Ghailan mengangguk paham, kehilangan orang tua bukanlah hal yang mudah bagi setiap orang. Kedua orang tua Najla yang merupakan seniornya telah tiada karena kecelakaan mobil sepulang dari mengantarnya ke bandara tujuh tahun lalu, ketika Ghailan akan berangkat ke Afrika sebagai pasukan pengamanan daerah konflik. Ia tidak mengetahui kabar meninggalnya dua sahabatnya itu sampai ia menelepon ke Indonesia di waktu luangnya. Perasaannya hancur mengetahui keadaan dua karibnya yang telah tiada tepat di hari keberangkatannya terlebih memikirkan putri mereka yang sangat muda, Najla.

Setelah selesai sarapan, Ghailan kembali ke kamar Najla. Ia membuka gorden yang menghalau sinar matahari menembus kamar gadis itu.

"Bi, jangan dibuka!" rengek Najla merasa terganggu dengan sinar matahari yang menyilaukan matanya. Ia mengambil bantal untuk menutup kepalanya. Selimut yang ia pakai sudah terjatuh ke lantai memperlihatkan tungkai putihnya yang hanya mengenakan rok abu-abu yang kini tersingkap setengah pahanya. Ghailan yang berdiri menyaksikan bagaimana gadis itu kembali menikmati tidurnya hanya bisa menggelengkan kepala.

Ghailan mendekati ranjang dan menurunkan rok Najla.
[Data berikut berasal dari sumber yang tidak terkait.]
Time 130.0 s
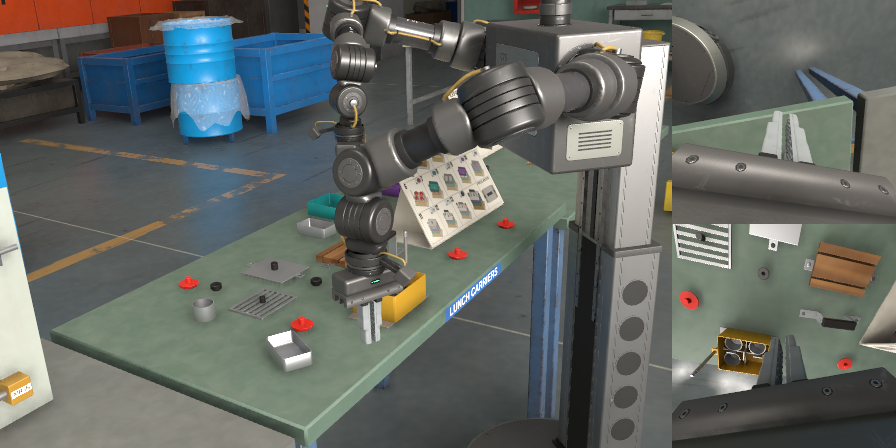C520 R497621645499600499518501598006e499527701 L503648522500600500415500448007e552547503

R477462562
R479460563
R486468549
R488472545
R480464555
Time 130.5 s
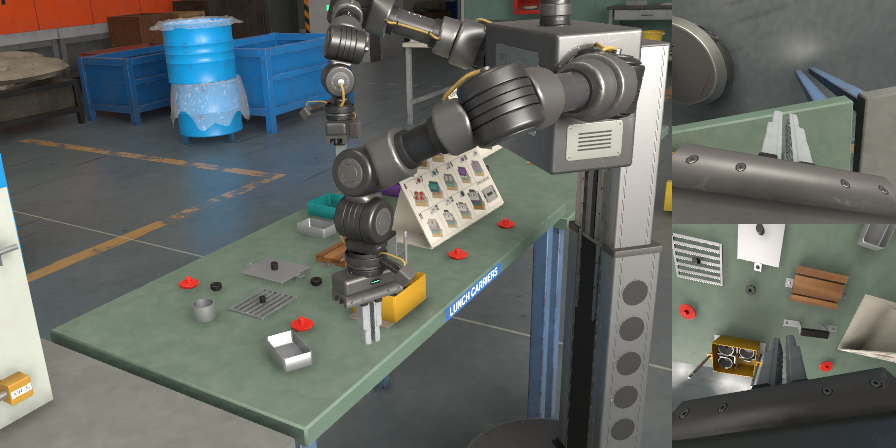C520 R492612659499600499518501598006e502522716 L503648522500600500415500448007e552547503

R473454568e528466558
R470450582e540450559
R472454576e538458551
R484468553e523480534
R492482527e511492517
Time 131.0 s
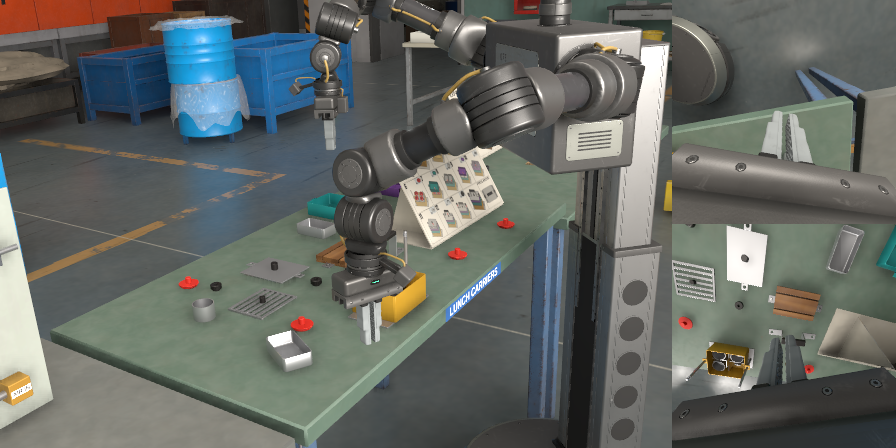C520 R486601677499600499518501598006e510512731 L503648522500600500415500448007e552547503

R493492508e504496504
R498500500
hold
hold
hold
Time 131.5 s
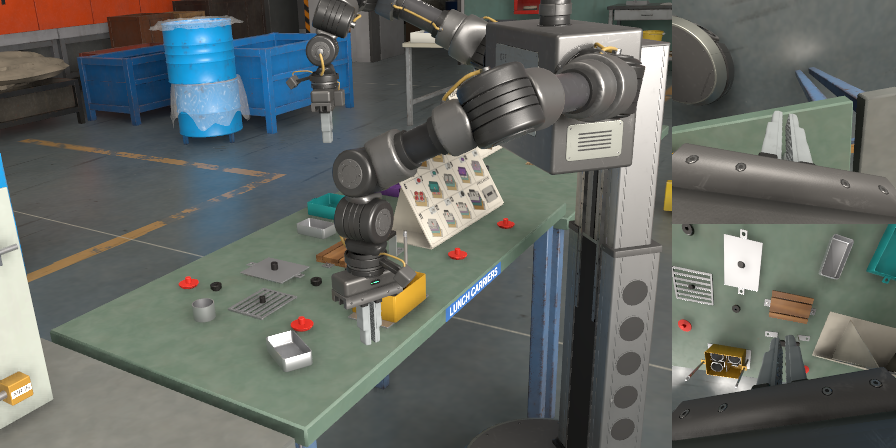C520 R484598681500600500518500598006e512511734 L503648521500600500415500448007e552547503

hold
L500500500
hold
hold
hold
Ia kemudian menarik bantal yang menutupi kepala Najla membuat gadis itu memerengut kesal.

"Bibi jangan rese deh," gumamnya kesal.

"Bangun!" Ghailan menyenggol kaki Najla.

"Ish!"

"Bangun atau om siram."

"Astaga tirani!" Najla terduduk dengan wajah bantalnya. Bibirnya memerengut kesal.

"Mandi lalu sarapan."

"Enggak!"

"Naj?!" tegur Ghailan penuh ancaman.

"Iya, ah! Bawel banget," semprotnya kesal. Najla beranjak dari ranjang dengan menghentak-hentakkan kakinya kesal menuju kamar mandi.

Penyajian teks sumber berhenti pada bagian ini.